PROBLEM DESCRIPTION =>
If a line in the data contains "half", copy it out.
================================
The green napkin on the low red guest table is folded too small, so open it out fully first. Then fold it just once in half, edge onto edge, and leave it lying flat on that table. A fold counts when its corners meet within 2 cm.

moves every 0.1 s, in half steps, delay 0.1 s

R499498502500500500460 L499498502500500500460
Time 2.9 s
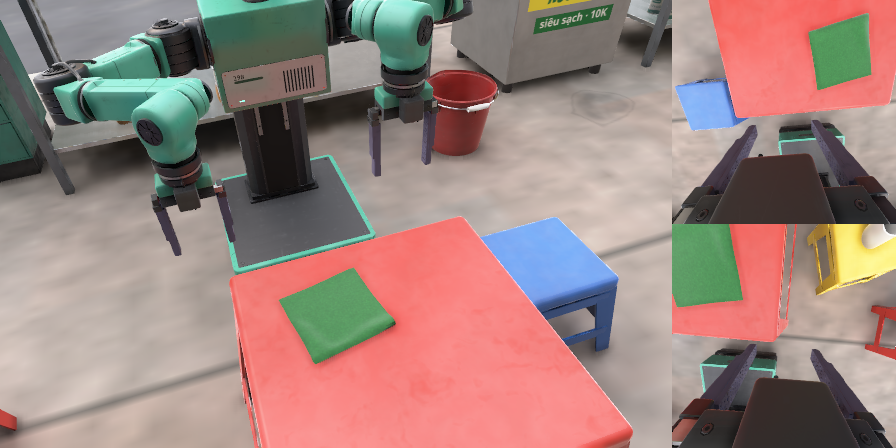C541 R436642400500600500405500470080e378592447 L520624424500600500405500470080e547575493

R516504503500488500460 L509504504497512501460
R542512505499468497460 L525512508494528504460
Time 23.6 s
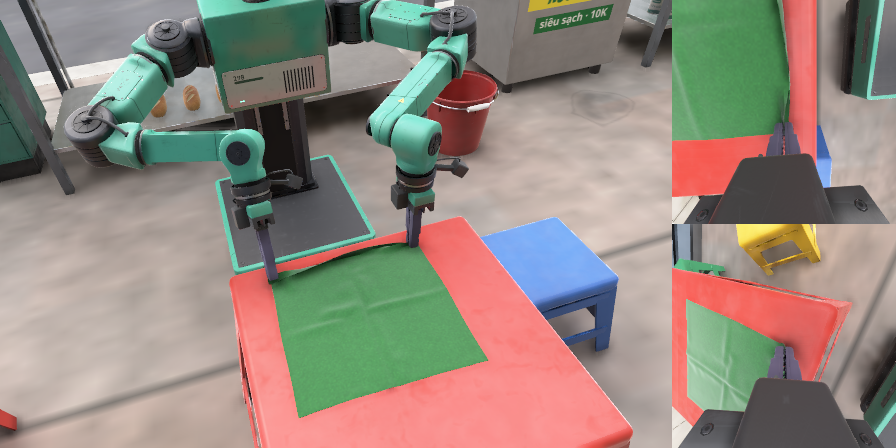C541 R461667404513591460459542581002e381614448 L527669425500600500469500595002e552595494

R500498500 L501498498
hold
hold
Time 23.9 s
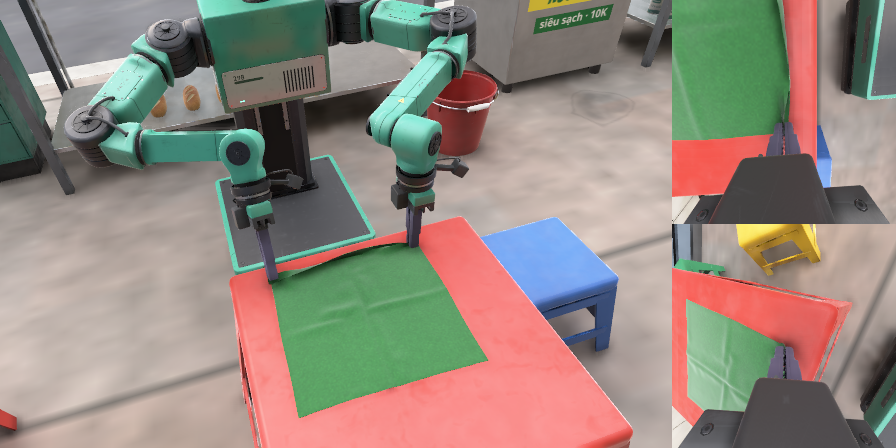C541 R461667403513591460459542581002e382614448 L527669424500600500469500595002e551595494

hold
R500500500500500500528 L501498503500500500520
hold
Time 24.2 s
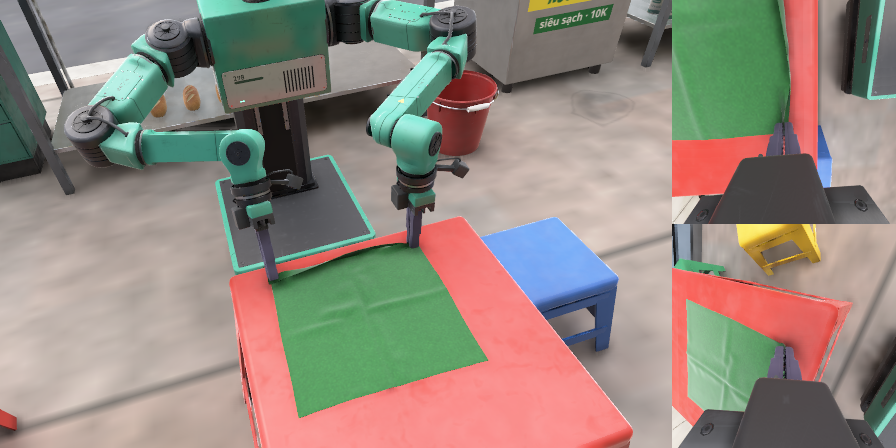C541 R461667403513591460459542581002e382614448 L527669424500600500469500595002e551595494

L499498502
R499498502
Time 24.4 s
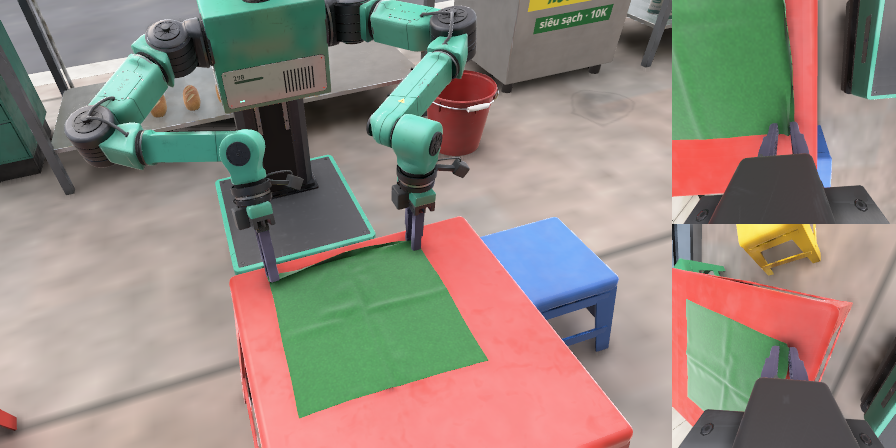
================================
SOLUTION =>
The green napkin on the low red guest table is folded too small, so open it out fully first. Then fold it just once in half, edge onto edge, and leave it lying flat on that table. A fold counts when its corners meet within 2 cm.
moves every 0.1 s, in half steps, delay 0.1 s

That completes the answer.